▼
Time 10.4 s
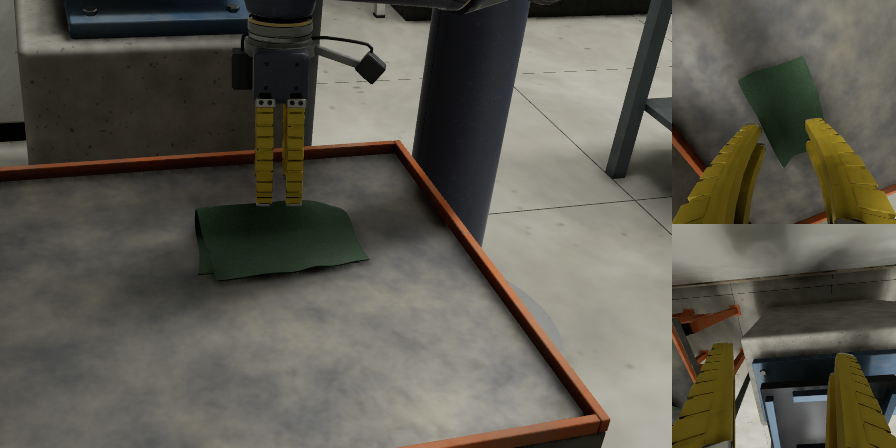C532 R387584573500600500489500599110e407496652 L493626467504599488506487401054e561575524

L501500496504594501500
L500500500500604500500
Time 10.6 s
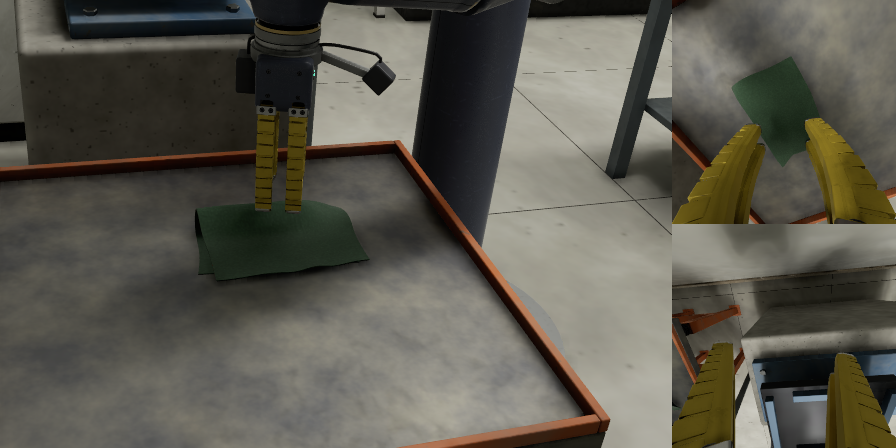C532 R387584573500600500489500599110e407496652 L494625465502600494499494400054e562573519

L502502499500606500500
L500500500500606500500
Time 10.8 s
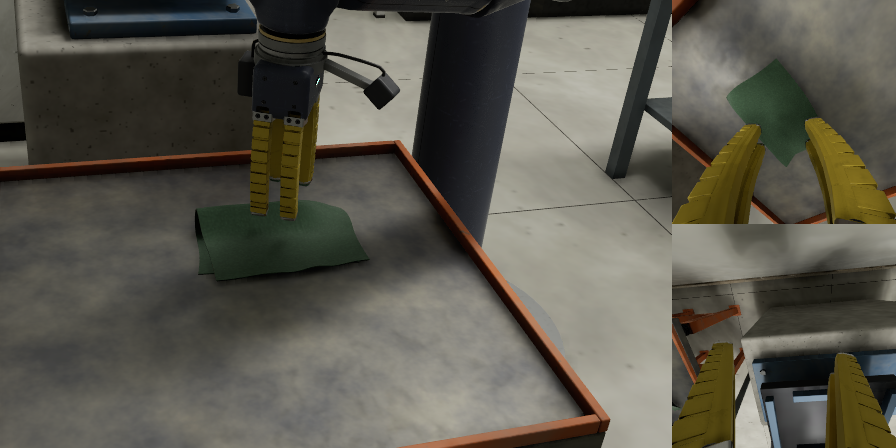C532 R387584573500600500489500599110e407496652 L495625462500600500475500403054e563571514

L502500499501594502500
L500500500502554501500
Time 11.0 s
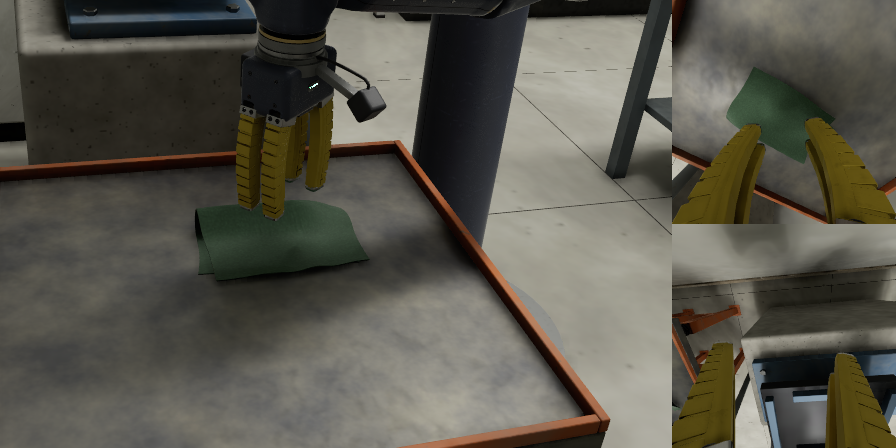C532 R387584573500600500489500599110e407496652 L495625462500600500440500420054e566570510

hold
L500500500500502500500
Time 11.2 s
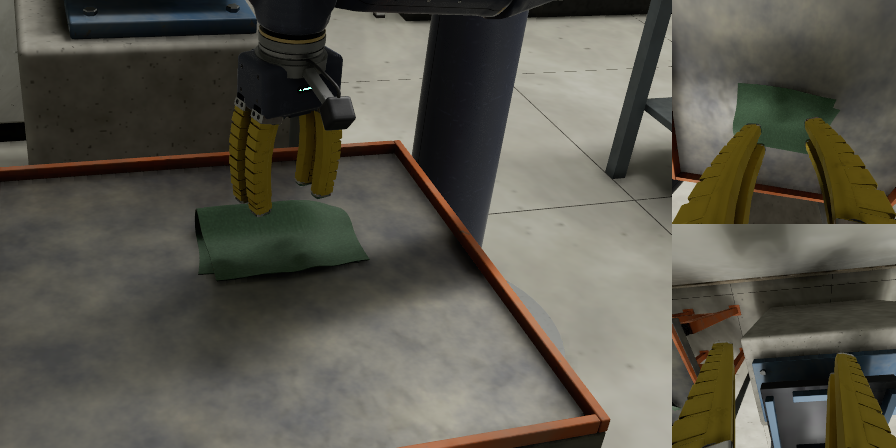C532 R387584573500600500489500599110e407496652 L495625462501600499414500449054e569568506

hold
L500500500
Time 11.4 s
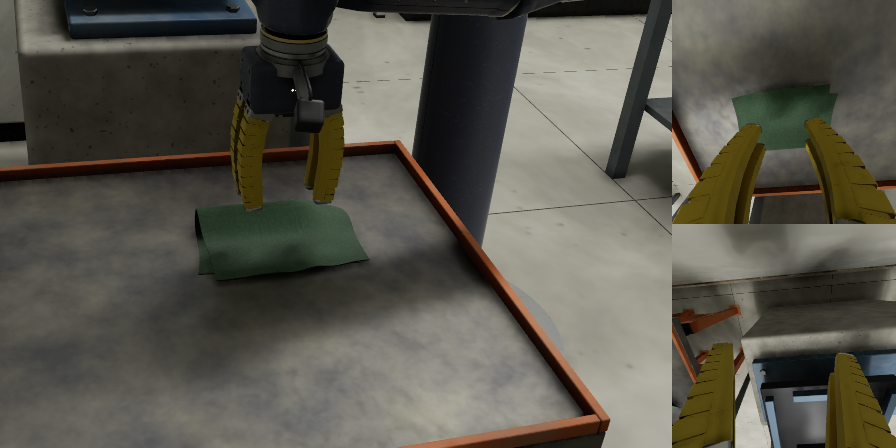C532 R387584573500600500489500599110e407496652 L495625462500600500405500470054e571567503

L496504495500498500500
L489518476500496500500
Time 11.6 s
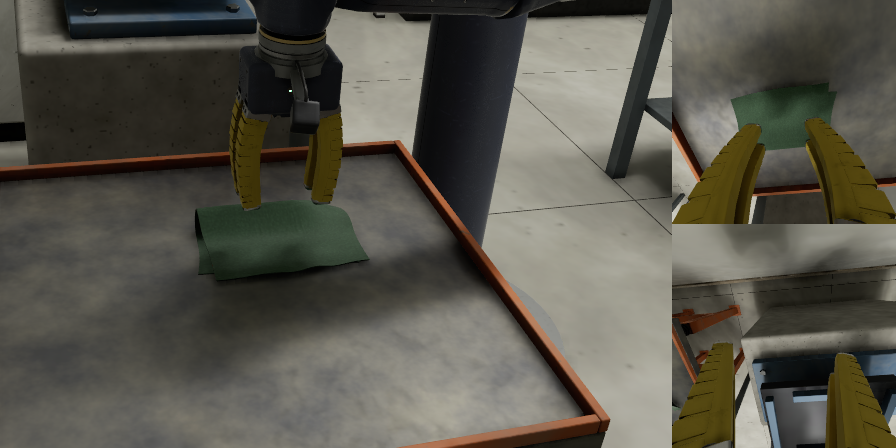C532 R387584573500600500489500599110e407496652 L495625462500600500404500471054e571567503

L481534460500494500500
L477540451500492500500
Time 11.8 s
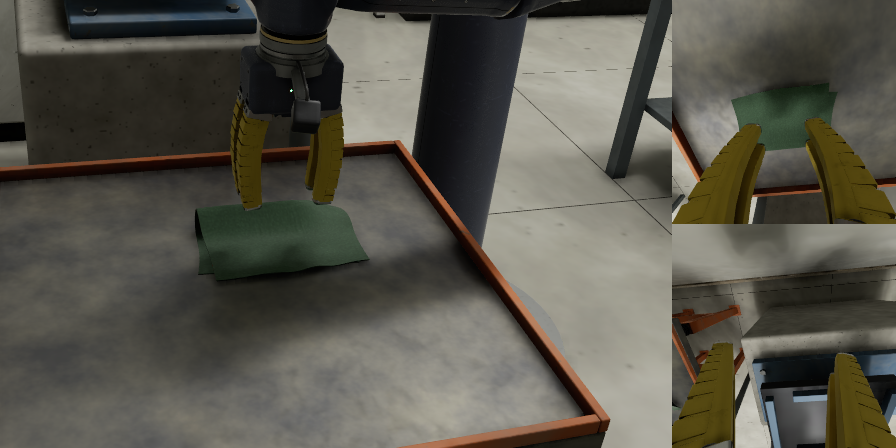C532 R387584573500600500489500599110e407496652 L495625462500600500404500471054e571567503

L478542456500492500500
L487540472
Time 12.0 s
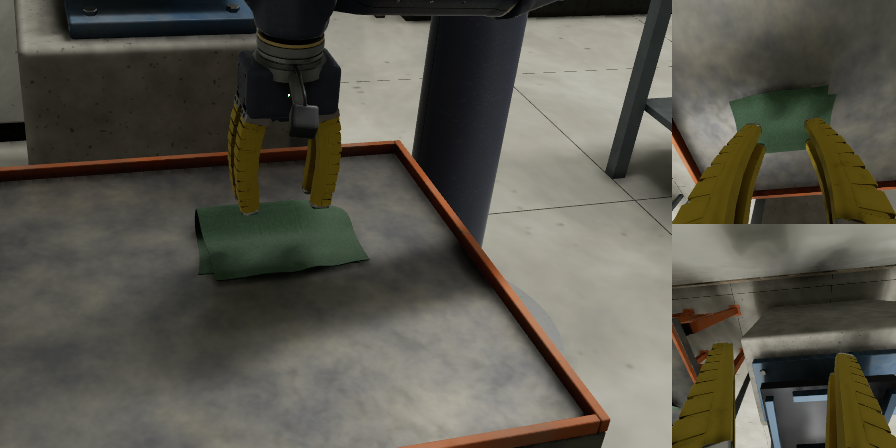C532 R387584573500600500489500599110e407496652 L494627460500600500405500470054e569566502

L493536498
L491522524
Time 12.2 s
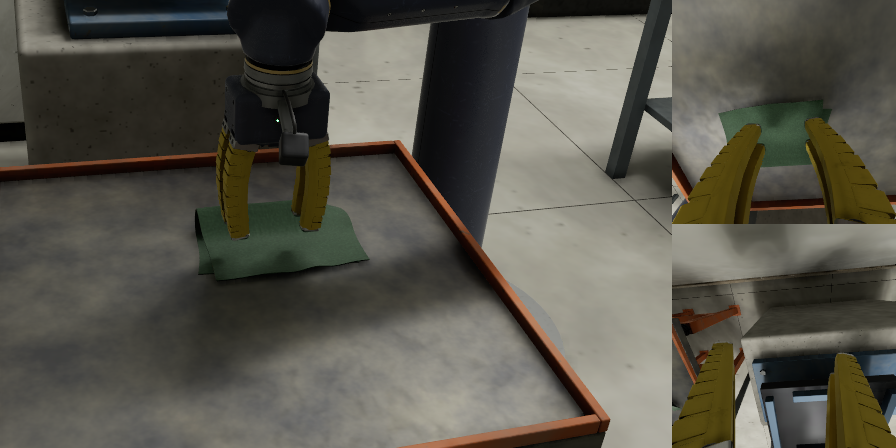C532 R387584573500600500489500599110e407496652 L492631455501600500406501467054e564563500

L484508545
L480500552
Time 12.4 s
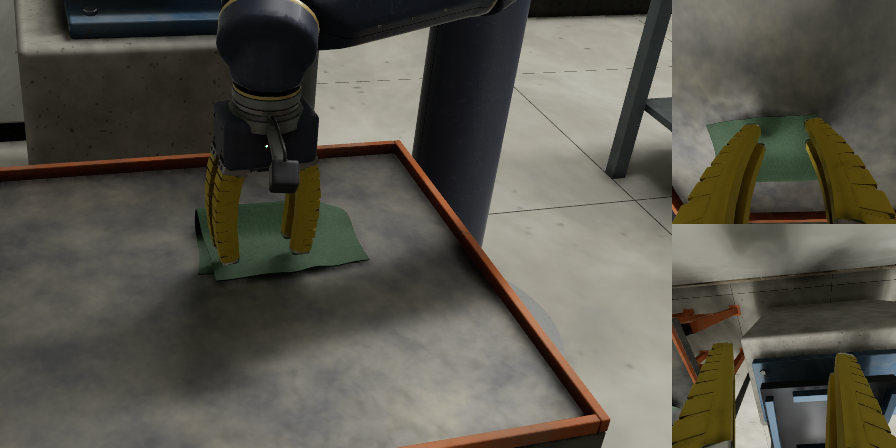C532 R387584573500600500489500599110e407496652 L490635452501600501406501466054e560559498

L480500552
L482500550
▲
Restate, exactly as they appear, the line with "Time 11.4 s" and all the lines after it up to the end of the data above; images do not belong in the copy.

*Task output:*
Time 11.4 s
C532 R387584573500600500489500599110e407496652 L495625462500600500405500470054e571567503

L496504495500498500500
L489518476500496500500
Time 11.6 s
C532 R387584573500600500489500599110e407496652 L495625462500600500404500471054e571567503

L481534460500494500500
L477540451500492500500
Time 11.8 s
C532 R387584573500600500489500599110e407496652 L495625462500600500404500471054e571567503

L478542456500492500500
L487540472
Time 12.0 s
C532 R387584573500600500489500599110e407496652 L494627460500600500405500470054e569566502

L493536498
L491522524
Time 12.2 s
C532 R387584573500600500489500599110e407496652 L492631455501600500406501467054e564563500

L484508545
L480500552
Time 12.4 s
C532 R387584573500600500489500599110e407496652 L490635452501600501406501466054e560559498

L480500552
L482500550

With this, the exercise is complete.